One challenge that remains is the possibility of correlating the detection signal with the particle size. Previous attempts to meet this need include differential interference contrast microscopy, where DIC is used at two different illumination wavelengths to correlate the image contrast with the particle size [16], and widefield extinction microscopy [17], where the particle size is obtained through measurements of extinction cross-sections. As an alternative, traditional bright-field microscopy (BF) with improved contrast, including background subtraction and through-focus scanning, offers valuable advantages, enabling the marker-free imaging of phase objects [18] and the detection of strong scatterers, such as metallic nanoparticles, for prolonged periods at the nanometric scale. Moreover, BF is universally available and can provide excellent image contrast with low-cost elements (such as LEDs and motorized translation stages). Here, we explore the BF imaging of AuNPs at three illumination wavelengths, finding a linear relationship of the image contrast with the size of the particles as determined with SEM microscopy. We discuss a low-cost, homemade microscopy setup, immobilizing AuNPs on functionalized glass surfaces and relating the image contrast with the particle size. Finally, we provide insight into our experimental observations from Mie’s theory of light scattering from small particles.

2. Materials and Methods

2.1. Microscopy System and Image Acquisition

An inverted, bright-field microscope was built (Figure 1) featuring three 3-W ultra-bright LEDs as the illumination light source, with wavelengths centered at λ = 460 nm, 520 nm, and 620 nm. To attain the standard Köhler illumination, the light source and the condenser diaphragm were placed at conjugated planes through a wide-field lens (Figure 1, L1; f = 15 mm), resulting in a plane wavefront illumination transmitted across the sample. To maximize the image contrast, the oil immersion condenser (Figure 1, L2) (1.4 NA) was used with the condenser diaphragm aperture nearly closed; we estimated that the effective NA of the condenser was NA_cond ~ 0.1, which is near the coherent illumination limit. The sample was mounted on a steel platform to provide mechanical stability, driven by a 3-axis motorized translation stage (Figure 1, inset, element 7) (MT3-Z8, Thorlabs, Newton, NJ, USA), and we used a 100× infinite-corrected immersion objective, with the numerical aperture NA_obj = 1.25 (Figure 1, L3) (Velab, Mexico City, Mexico). The image of the sample was formed with an f = 150 mm plano-concave lens (Figure 1, L4) and detected with a 10-bit, monochromatic CMOS camera (Zelux CS165MU/M, Thorlabs). The system provides uniform illumination over a 46 µm × 34.5 µm field of view. A camera exposure time of 12 ms was used throughout. For all of the illumination wavelengths and AuNP sizes, the intensity of the illumination light was adjusted to attain a background of 768-pixel counts (averaged over the entire field of view).

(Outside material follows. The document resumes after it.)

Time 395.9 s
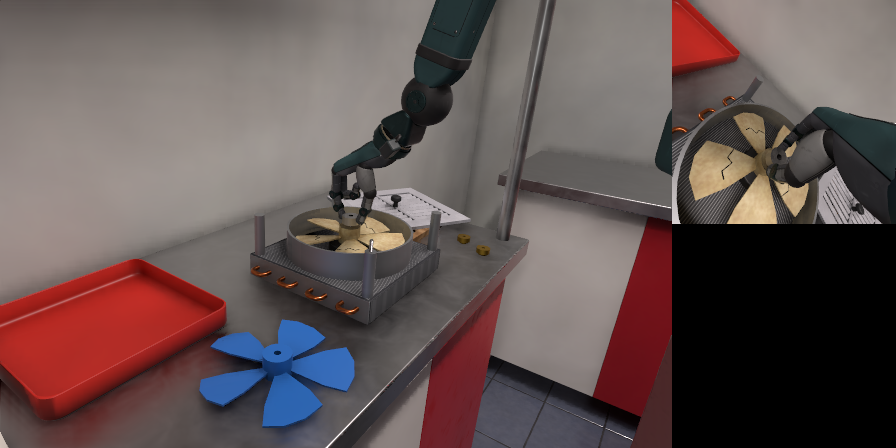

A custom-made routine in C# was written to control the instrument (with image acquisition and stage control using Thorlabs APIs to address the motors of the XYZ stage; Z812B, Thorlabs). After the user sets the position where the sample plane is in focus (z = 0), the program automatically captures a 10 × 10 matrix of images in Δ_X,Y = 5 µm step increments in the XY plane, just below the in-focus plane (z = −20 µm). These images are averaged to obtain a single background plane, which is later subtracted from each acquired frame. Next, a stack of 100 through-focus images is acquired, each generated by averaging 20 background-free frames. The z-stack planes are taken from z = −10 µm to z = 10 µm relative to the in-focus plane in steps of Δ_Z = 0.2 µm. The entire routine takes ~12 min for aquiring and processing one field of view, including 2100 captured frames for averaging and background subtraction. Flowcharts for background and z-stack through-focus acquisition algorithms are shown in Figure S1 and Figure S2, respectively (Supplementary Materials).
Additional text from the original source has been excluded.